The ideas at the core of this book link Roche to idealist thinkers who have questioned and attempted to prescribe the proper form, function, and morality of the arts—and technology—for millennia.  Right or wrong, and it would be hard to prove one way or the other, Roche claims that “Fewer and fewer works address the broader dimensions of literary history in their overarching scope, much as fewer and fewer works discuss the normative presuppositions and essential principles of the discipline.  The postmodern abandonment of metanarratives . . . and postmodernism’s embrace of the particular and local at the expense of the universal have given strength to this development” (165).  These developments, Roche argues, parallel and may even contribute to the ecological shortsightedness of the age.

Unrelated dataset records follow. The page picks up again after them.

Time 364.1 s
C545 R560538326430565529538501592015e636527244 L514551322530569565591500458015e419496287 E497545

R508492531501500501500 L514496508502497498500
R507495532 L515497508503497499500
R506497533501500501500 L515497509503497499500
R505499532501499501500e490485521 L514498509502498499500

Why Literature Matters in the 21st Century is a challenging book by a deeply learned author that, despite its trendy title, addresses issues of art and morality as old as the subjects themselves and at a level of philosophic discourse far beyond the scope of the lay reader Roche sometimes invokes to scold modern critics.  Audience considerations may prove a problem for this book: it may be that the potent subtext referencing the politicizing of modern art in early twentieth-century Germany will speak much more eloquently to ethicists and students of modern Germany than Roche’s primary argument will to the students of literature whose methods, taste, and morals concern Roche so profoundly.  Roche’s often stern indictment of contemporary literary criticism—and his somewhat dismissive method of summarizing developments in contemporary literary theory—may alienate the audience he should be most interested in convincing of his views, an audience steeped in post-structuralist theory, identity politics, and the post-modern unlikely to accept a prescriptive aesthetic based on organic unity and morally absolute standards of critical or cultural normativity.  While some objections will be raised in response to Mark William Roche’s Why Literature Matters in the 21st Century, Roche has written a timely, humane book and offered an analysis of critical culture that even readers who disagree with his methods and conclusions will benefit from considering.